Spring 2020 brings rare ozone “hole” to the Arctic

Along with the mild winter across much of the eastern United States and the return of something more like real winter in Alaska, here’s something else we can blame on the polar vortex: a rare “hole” in the ozone layer over the Arctic in February and March 2020.

This animation shows daily ozone levels observed by NOAA satellite from January 1-April 18, 2020. Places where ozone values are less than 280 Dobson Units are red. In early winter, short-lived pockets of low-ozone air from lower latitudes are occasionally swept up into the polar vortex, part of the normal winter circulation. But beginning in mid-February, a pocket of red begins to develop inside the Arctic—the result of CFC-related ozone depletion. Due to the strength of the polar vortex this winter, this ozone-depleted air remained more or less isolated well into April. Animation by NOAA Environmental Visualization Lab and Climate.gov, based on OMPS

The stratospheric ozone layer is a natural barrier to high-energy ultraviolet (UV) light that can cause skin cancer and other DNA damage in people, other animals, and plants. In the late 1970s, scientists discovered that CFCs—short for chlorofluorocarbons—being used in cooling systems and aerosol sprays were damaging the ozone layer. The discovery led to an international treaty to phase out and eventually eliminate their use.

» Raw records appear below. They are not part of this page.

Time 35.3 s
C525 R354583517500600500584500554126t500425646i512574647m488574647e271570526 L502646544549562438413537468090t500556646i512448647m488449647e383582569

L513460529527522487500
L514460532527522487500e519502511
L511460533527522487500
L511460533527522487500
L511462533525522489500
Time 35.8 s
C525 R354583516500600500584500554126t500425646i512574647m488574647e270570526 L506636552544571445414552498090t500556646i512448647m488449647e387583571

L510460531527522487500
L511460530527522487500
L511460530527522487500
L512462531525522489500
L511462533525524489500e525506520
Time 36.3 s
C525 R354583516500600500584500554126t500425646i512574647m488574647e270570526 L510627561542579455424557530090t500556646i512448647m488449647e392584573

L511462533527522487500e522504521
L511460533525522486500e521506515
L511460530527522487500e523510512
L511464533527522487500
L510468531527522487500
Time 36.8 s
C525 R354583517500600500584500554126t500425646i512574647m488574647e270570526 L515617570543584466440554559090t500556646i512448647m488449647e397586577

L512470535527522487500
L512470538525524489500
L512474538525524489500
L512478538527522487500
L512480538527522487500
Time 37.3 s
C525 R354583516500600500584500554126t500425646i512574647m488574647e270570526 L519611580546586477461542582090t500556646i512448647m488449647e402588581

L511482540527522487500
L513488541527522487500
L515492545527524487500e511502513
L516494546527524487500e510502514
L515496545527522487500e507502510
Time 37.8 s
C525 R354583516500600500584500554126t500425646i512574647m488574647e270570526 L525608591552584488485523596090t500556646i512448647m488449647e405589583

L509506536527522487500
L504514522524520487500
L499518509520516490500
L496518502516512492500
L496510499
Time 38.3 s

While it isn’t on par with the ozone hole that develops each year over the South Pole, this year’s severe event is a record for the Northern Hemisphere. Since ozone observations began in the 1970s, events like this have only happened two other times, during the winters of 1996-97 and 2010-11. In each case, the extreme ozone loss was the result of unusual weather that kept the Arctic colder and more isolated than normal in late winter.

What’s cold got to do with it?

In the lower atmosphere, CFCs are inert, but exposure to ultraviolet light in the stratosphere breaks them down into more reactive gases. The process is accelerated within polar stratospheric clouds. Commonly known as noctilucent (“night-shining”) clouds, they only form at temperatures below -78°C. It rarely gets that cold in the Arctic, even in the winter. That’s why when we talk about “the ozone hole,” we generally mean the one that happens every spring over the South Pole, where that kind of extreme cold is widespread.

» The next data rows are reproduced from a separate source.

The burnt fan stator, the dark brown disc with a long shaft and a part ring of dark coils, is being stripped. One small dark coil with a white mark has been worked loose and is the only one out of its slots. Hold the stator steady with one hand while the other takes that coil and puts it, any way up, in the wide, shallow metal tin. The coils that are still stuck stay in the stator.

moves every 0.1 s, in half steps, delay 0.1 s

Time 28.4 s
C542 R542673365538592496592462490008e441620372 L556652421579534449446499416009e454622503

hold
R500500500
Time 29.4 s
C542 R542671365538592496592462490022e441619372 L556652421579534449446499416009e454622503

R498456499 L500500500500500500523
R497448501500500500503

But the winter of 2019-20 was highly unusual, explained Craig Long of NOAA’s Climate Prediction Center via email. “The cold temperatures in the Northern Hemisphere polar region were present all winter long without ‘weather’ disrupting the circulation pattern,” he wrote. “There have been previous years where part of the winter has been cold, 2010-2011 for example, but not for the entire winter. This winter is also interesting in that the stratosphere and troposphere [lower atmosphere] were coupled throughout most of the winter. By this I mean that the polar region (60°-90°N) had cold anomalies throughout the troposphere and stratosphere.” 

Abundant amounts of polar stratospheric clouds throughout the dark winter months created a much bigger reservoir of reactive CFC byproducts than usual. As the Sun returned through late February and early March, ozone destruction occurred rapidly.

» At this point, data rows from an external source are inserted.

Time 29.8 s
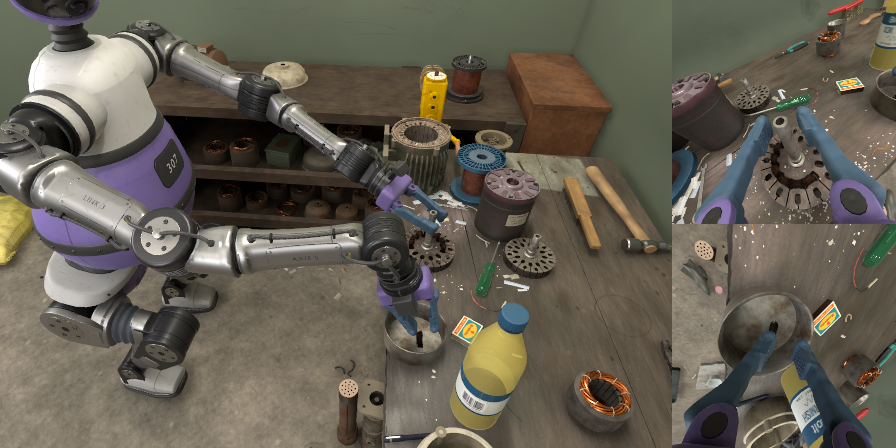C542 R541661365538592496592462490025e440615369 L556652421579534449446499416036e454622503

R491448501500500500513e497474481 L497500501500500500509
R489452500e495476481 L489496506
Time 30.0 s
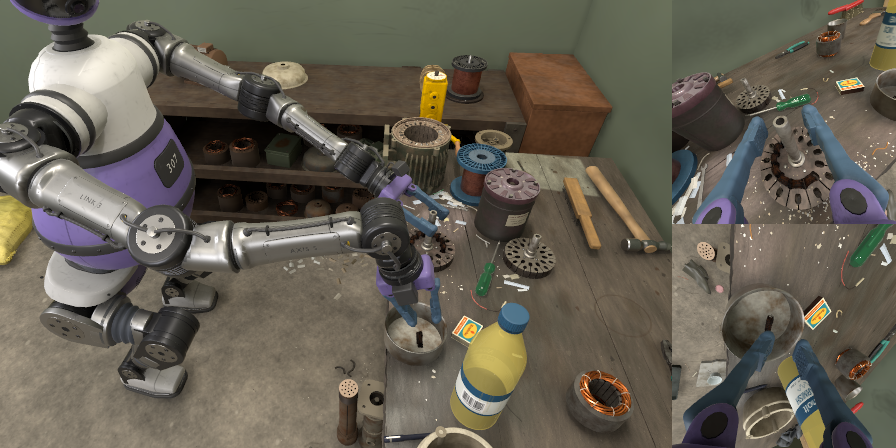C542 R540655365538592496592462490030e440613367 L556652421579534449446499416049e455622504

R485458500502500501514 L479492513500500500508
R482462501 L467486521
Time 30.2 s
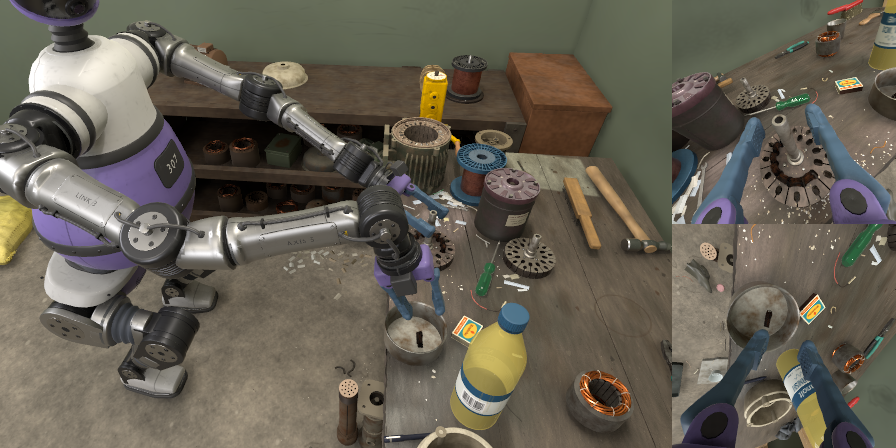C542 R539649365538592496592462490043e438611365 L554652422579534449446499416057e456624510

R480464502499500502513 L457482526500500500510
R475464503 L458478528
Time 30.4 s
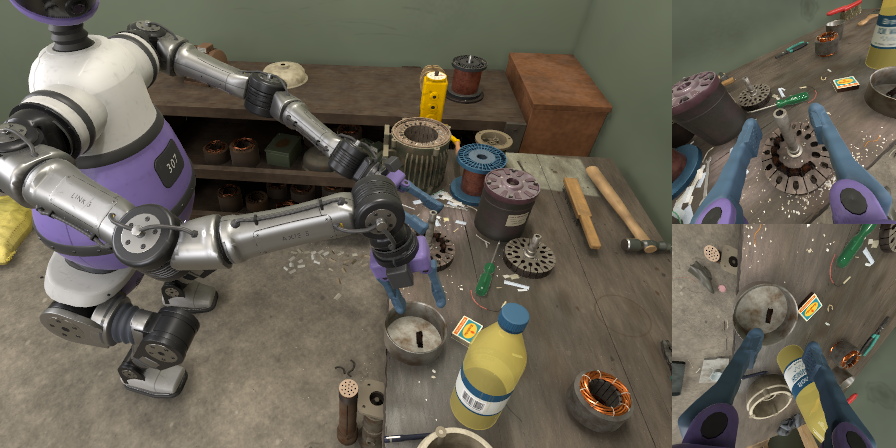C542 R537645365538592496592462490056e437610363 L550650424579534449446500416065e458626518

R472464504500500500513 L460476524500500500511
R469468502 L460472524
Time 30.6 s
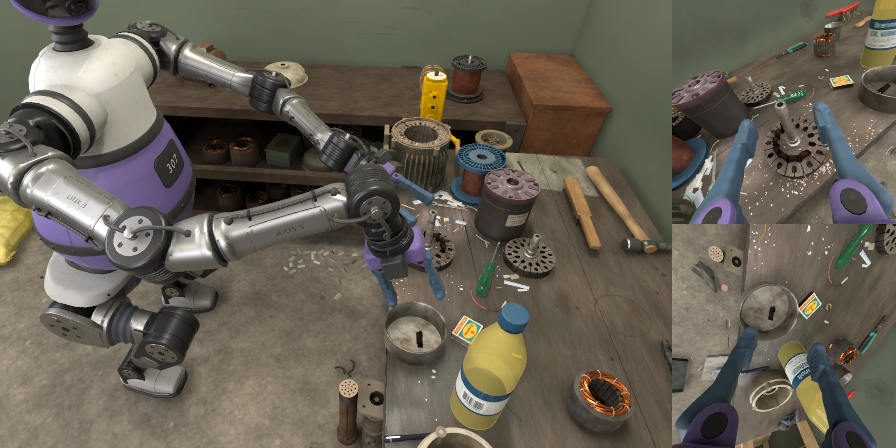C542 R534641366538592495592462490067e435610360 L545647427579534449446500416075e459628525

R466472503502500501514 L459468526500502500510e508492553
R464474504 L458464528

This graph shows the area of the lower Arctic stratosphere colder than -78° Celsius, the temperature required for polar stratospheric clouds (PSCs), in the winter and spring of 2019-20 (blue line) compared to the long-term average (dark gray line) and the maximum area observed on any day in the record (thin gray line). The PSC area was much above average throughout the winter, and was record-high from late February to late March. Graph by NOAA Climate.gov, adapted from originals by Craig Long, NOAA Climate Prediction Center. 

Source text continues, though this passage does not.